I thought I was the only one… I find ARM to be quite cumbersome and odd. I wouldn’t call it RISC by any means when it comes down the pragmatists, at least not in the traditional sense. I think its popularity stemmed from its energy efficiency rather than elegance…
RISC is great for implementation and programming simplicity. But these are not the only variables one optimizes a core for. The higher-end the implementation, the more internally complex or special-case extensions it may include, from AES acceleration instructions to signed pointers.
ARM's popularity also stems from its licensing, AFAICT. You can license various ARM cores, from the tiniest to the beefiest, to include in your SOC or MCU, mix and match them on the die, etc. This is not true for any reasonably recent x86 architecture, either from Intel or from AMD.
Interestingly, AMD64 has had signed pointers since the start: valid 64-bit virtual addresses are always derived by sign extension, even when the actual virtual address space is smaller than 64 bits. This avoids compatibility issues with future implementations supporting larger address spaces.
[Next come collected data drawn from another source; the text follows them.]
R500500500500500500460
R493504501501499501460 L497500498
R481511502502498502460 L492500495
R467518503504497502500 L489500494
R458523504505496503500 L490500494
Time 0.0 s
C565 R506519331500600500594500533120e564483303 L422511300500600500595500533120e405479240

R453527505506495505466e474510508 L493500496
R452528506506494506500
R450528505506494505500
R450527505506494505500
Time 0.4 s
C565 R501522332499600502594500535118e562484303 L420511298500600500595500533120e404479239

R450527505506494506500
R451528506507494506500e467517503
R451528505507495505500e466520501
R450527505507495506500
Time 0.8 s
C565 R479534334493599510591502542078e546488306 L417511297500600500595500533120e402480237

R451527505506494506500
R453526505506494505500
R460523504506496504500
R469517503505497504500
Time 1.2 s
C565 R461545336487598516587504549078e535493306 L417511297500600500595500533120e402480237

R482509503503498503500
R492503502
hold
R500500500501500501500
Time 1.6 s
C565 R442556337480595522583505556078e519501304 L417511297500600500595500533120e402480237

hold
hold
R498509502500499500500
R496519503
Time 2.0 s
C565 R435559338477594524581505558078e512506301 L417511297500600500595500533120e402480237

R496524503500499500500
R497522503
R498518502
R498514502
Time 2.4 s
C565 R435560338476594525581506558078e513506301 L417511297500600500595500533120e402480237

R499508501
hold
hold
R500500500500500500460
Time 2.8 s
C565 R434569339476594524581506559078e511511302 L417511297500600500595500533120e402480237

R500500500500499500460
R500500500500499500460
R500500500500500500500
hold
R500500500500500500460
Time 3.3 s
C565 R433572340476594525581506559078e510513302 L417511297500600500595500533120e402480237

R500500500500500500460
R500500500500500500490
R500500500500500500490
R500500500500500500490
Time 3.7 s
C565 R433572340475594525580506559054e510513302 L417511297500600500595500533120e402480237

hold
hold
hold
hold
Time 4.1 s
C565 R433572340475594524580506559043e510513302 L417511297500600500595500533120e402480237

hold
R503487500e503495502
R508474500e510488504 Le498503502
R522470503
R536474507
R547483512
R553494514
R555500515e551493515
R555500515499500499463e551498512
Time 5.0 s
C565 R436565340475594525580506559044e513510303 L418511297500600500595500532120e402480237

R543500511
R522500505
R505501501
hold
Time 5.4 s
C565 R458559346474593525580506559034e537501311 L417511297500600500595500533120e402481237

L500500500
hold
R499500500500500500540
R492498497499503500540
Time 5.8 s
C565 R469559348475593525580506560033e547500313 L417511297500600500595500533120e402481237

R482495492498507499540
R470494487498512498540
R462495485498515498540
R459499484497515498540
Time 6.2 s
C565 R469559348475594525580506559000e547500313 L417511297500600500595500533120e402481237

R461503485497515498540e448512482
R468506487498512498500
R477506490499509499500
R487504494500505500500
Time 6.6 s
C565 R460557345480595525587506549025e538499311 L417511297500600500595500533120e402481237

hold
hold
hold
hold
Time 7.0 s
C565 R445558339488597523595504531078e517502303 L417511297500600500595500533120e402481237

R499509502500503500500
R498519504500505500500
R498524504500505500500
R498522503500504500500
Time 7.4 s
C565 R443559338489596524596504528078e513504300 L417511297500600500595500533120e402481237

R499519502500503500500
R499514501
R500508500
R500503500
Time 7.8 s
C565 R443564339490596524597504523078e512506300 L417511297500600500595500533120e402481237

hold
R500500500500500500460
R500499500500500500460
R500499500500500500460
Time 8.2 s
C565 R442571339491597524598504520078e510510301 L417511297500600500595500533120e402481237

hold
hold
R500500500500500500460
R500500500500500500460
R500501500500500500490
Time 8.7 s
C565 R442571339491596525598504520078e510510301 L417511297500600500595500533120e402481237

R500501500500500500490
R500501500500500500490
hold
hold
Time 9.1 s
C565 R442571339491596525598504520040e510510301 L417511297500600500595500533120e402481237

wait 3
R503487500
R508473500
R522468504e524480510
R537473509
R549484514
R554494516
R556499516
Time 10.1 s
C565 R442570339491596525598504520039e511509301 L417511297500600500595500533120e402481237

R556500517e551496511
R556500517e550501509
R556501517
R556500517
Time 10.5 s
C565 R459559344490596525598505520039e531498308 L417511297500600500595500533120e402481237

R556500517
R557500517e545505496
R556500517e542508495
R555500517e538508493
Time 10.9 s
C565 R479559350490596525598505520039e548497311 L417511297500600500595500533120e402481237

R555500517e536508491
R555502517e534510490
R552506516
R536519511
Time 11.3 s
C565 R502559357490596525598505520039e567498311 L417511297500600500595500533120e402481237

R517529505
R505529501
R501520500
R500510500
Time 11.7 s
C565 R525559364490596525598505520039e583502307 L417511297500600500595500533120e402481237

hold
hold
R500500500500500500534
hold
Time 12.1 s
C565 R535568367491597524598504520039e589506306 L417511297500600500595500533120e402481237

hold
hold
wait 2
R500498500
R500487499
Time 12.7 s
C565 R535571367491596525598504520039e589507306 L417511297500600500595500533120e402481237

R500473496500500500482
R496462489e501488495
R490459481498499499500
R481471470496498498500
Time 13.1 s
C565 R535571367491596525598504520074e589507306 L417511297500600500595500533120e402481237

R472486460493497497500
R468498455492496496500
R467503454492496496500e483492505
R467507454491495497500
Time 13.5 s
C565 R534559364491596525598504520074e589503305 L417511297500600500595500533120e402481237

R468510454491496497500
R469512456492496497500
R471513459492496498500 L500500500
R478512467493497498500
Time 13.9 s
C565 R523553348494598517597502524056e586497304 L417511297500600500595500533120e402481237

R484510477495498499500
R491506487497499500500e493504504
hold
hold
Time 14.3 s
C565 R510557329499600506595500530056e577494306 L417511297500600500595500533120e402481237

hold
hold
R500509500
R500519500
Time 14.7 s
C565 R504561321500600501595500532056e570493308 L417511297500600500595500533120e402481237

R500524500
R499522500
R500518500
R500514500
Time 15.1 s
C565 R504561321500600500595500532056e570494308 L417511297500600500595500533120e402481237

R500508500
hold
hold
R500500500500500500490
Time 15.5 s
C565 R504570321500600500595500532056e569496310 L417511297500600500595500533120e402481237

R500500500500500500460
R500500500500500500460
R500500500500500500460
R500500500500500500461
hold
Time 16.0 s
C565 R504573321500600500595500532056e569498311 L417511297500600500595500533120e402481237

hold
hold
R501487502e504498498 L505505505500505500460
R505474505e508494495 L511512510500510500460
I think to some extent all ISAs that are asked to do performant computing inevitably drift from RISC/CISC into FISC (Fast Instruction Set Computing) in the sense they get instructions that are specifically designed to accelerate the most common workloads they'll be executing most commonly. In ARM64's case this is things like the infamous "javascript" instructions that emulate x86 floating point (which is also part of how javascript works for speed reasons). In x86 this has lead to a subset of instructions being super fast while anything off that beaten path is now slow (avoid the LOOP instruction at all costs!) as well as specific extensions being added for common work loads (AES, Crypto, FMA etc.).
aarch64 is only targeted at higher end devices where you'd expect to have at least 128 megs of RAM, enough to make the memory savings from Thumb2 not noticeable in practice.
Thumb2 was remarkable for getting so close to the performance of regular Arm code, but it was always still slower for almost any task even with the reduced instruction cache pressure.
RAM isn't much of a concern, relative to significantly increased needs for cache sizes and ROM sizes.
Aarch64 very much loses out; Microcontrollers are resource-constrained, so they won't use it.
High performance implementations (like Apple's M1) need to work around code density by making caches larger, or even having a microop cache; this all has transistor count cost, which imposes area cost, power cost and maximum clock cost.